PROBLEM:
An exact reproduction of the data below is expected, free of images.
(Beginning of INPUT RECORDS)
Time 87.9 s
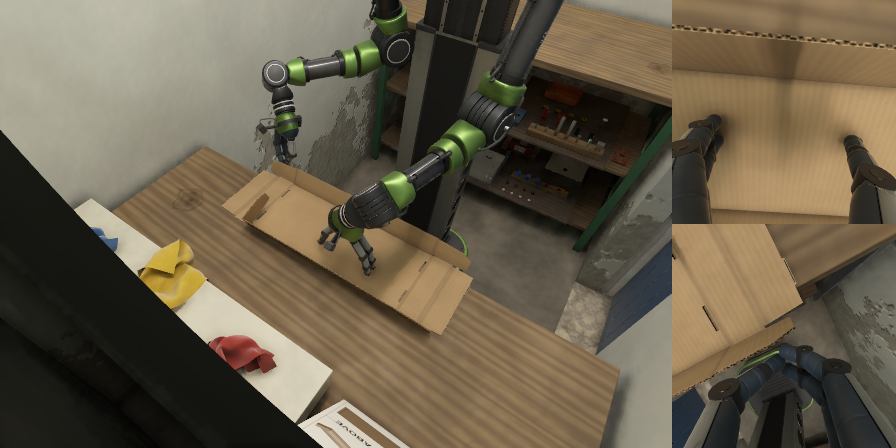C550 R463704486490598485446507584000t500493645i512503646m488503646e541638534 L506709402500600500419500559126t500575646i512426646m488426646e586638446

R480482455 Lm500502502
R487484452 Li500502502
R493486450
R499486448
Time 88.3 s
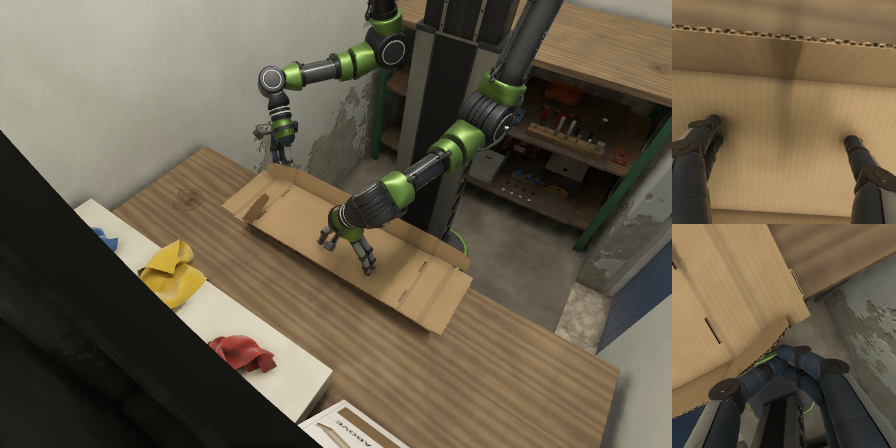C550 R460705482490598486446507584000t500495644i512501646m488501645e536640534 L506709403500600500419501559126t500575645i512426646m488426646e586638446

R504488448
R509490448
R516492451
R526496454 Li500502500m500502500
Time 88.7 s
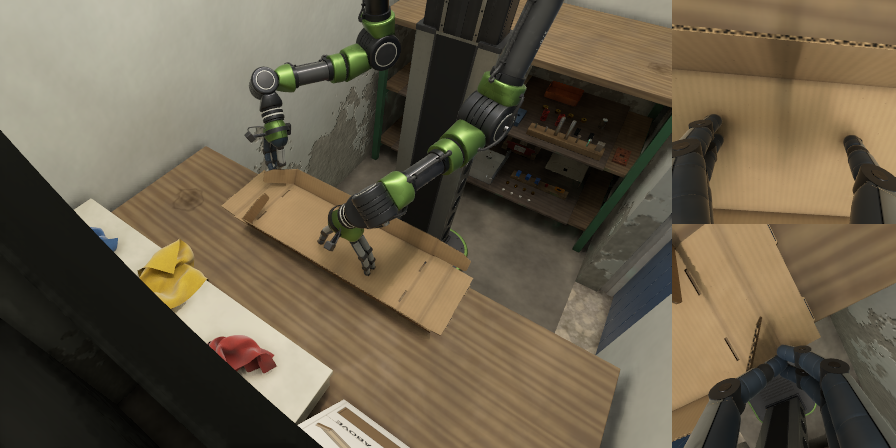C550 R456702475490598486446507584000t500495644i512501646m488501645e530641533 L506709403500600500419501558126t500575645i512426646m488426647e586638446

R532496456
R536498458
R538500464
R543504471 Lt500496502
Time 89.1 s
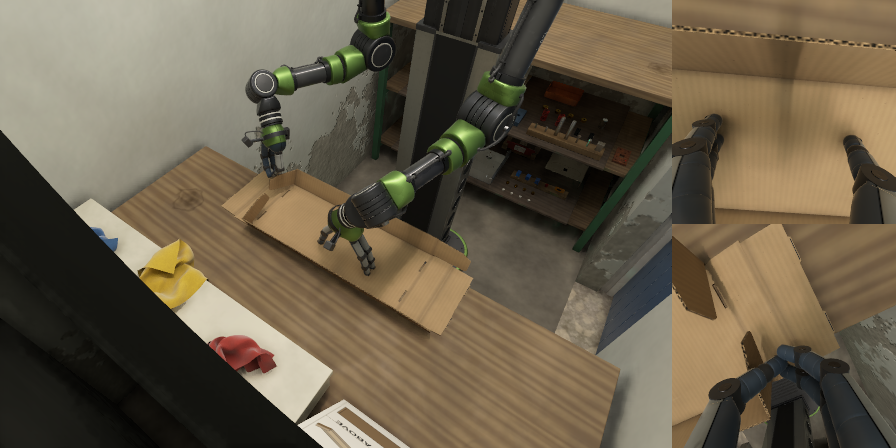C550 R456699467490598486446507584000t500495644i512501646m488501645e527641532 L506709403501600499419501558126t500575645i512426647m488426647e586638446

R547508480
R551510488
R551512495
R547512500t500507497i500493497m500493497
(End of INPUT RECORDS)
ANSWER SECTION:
Time 87.9 s
C550 R463704486490598485446507584000t500493645i512503646m488503646e541638534 L506709402500600500419500559126t500575646i512426646m488426646e586638446

R480482455 Lm500502502
R487484452 Li500502502
R493486450
R499486448
Time 88.3 s
C550 R460705482490598486446507584000t500495644i512501646m488501645e536640534 L506709403500600500419501559126t500575645i512426646m488426646e586638446

R504488448
R509490448
R516492451
R526496454 Li500502500m500502500
Time 88.7 s
C550 R456702475490598486446507584000t500495644i512501646m488501645e530641533 L506709403500600500419501558126t500575645i512426646m488426647e586638446

R532496456
R536498458
R538500464
R543504471 Lt500496502
Time 89.1 s
C550 R456699467490598486446507584000t500495644i512501646m488501645e527641532 L506709403501600499419501558126t500575645i512426647m488426647e586638446

R547508480
R551510488
R551512495
R547512500t500507497i500493497m500493497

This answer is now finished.